Measure: Pass rate should go UP from deletions. Signal should be cleaner.
Repeat: Back to inhale with a clean baseline.
The Uncomfortable Truth
Deleting tests feels wrong. We’re trained to think more tests = better.
But tests have a cost:
- They take time to run
- They take context to understand
- They create noise when they fail for wrong reasons
- They can lie about what the system does
A test that claims “feature X doesn’t work” when feature X DOES work is actively harmful. It’s not a safety net. It’s a landmine.
When to Exhale
You know it’s time to exhale when:
- You’ve lost track of which failures matter
- The pass rate has dropped significantly
- You’re context-switching between “real work” and “test confusion”
- A new session looks at the failures and says “wait, what?”
Conclusion
Inhale/Exhale isn’t about being sloppy. It’s about being intentional.
Intentionally fast during inhale. Intentionally careful during exhale.
The test suite is a living document. Living things need pruning.
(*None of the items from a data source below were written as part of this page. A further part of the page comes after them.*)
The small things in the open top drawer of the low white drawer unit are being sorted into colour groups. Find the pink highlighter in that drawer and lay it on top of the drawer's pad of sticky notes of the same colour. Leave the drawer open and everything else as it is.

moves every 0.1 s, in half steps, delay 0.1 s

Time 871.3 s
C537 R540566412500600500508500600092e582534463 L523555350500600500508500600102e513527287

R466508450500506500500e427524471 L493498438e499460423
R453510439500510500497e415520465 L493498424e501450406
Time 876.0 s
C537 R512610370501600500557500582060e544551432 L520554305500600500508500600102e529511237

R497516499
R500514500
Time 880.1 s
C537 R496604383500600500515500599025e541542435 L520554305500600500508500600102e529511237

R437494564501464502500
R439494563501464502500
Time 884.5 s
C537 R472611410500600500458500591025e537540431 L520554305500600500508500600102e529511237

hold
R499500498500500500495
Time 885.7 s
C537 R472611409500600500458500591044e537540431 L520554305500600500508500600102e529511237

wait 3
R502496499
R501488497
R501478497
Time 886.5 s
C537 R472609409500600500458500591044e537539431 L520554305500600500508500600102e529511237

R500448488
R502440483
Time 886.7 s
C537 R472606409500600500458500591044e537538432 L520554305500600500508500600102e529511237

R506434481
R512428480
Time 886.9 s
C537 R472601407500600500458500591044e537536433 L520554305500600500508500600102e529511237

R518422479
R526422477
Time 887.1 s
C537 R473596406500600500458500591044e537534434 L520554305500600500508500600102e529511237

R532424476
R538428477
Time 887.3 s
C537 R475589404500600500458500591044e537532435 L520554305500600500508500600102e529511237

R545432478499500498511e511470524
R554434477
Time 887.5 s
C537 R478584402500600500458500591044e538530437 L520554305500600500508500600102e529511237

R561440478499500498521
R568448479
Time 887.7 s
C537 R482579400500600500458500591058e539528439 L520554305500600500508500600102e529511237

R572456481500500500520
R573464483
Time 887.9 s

But it’s more than that. In AI-assisted development, your codebase IS the context. Every file, every test, every comment shapes how the AI understands your project. Stale artifacts don’t just sit there - they actively mislead.
Inhale/Exhale is a methodology for:
- Velocity without sacrificing correctness
- Living documentation that can’t lie
- Clean context that helps AI help you
- Pivoting without accumulated cruft holding you back
The garden is healthier when you prune. And the AI is smarter when you delete the lies.
A methodology that emerged from building a programming language with Claude. Not planned. Discovered.